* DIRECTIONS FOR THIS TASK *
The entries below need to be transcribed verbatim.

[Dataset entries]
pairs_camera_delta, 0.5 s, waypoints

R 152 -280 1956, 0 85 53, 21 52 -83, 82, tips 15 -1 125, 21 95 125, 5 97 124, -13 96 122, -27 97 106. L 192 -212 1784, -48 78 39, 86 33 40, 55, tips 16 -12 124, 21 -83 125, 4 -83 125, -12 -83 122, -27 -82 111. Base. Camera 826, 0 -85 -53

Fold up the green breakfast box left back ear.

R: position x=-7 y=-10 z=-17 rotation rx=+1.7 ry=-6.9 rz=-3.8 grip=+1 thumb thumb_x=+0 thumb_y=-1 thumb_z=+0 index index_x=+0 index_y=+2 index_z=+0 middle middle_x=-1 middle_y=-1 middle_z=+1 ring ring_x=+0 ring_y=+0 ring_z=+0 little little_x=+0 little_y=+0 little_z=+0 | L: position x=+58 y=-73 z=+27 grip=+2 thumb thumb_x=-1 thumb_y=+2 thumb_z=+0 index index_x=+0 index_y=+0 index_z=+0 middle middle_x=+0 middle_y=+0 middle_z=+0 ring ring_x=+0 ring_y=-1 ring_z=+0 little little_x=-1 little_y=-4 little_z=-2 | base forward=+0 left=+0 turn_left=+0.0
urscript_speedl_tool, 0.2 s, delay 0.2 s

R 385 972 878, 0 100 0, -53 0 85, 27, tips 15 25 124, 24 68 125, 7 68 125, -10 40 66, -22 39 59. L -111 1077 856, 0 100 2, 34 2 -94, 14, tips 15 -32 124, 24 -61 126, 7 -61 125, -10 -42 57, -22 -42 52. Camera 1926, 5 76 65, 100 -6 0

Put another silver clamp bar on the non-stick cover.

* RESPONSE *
pairs_camera_delta, 0.5 s, waypoints

R 152 -280 1956, 0 85 53, 21 52 -83, 82, tips 15 -1 125, 21 95 125, 5 97 124, -13 96 122, -27 97 106. L 192 -212 1784, -48 78 39, 86 33 40, 55, tips 16 -12 124, 21 -83 125, 4 -83 125, -12 -83 122, -27 -82 111. Base. Camera 826, 0 -85 -53

Fold up the green breakfast box left back ear.

R: position x=-7 y=-10 z=-17 rotation rx=+1.7 ry=-6.9 rz=-3.8 grip=+1 thumb thumb_x=+0 thumb_y=-1 thumb_z=+0 index index_x=+0 index_y=+2 index_z=+0 middle middle_x=-1 middle_y=-1 middle_z=+1 ring ring_x=+0 ring_y=+0 ring_z=+0 little little_x=+0 little_y=+0 little_z=+0 | L: position x=+58 y=-73 z=+27 grip=+2 thumb thumb_x=-1 thumb_y=+2 thumb_z=+0 index index_x=+0 index_y=+0 index_z=+0 middle middle_x=+0 middle_y=+0 middle_z=+0 ring ring_x=+0 ring_y=-1 ring_z=+0 little little_x=-1 little_y=-4 little_z=-2 | base forward=+0 left=+0 turn_left=+0.0
urscript_speedl_tool, 0.2 s, delay 0.2 s

R 385 972 878, 0 100 0, -53 0 85, 27, tips 15 25 124, 24 68 125, 7 68 125, -10 40 66, -22 39 59. L -111 1077 856, 0 100 2, 34 2 -94, 14, tips 15 -32 124, 24 -61 126, 7 -61 125, -10 -42 57, -22 -42 52. Camera 1926, 5 76 65, 100 -6 0

Put another silver clamp bar on the non-stick cover.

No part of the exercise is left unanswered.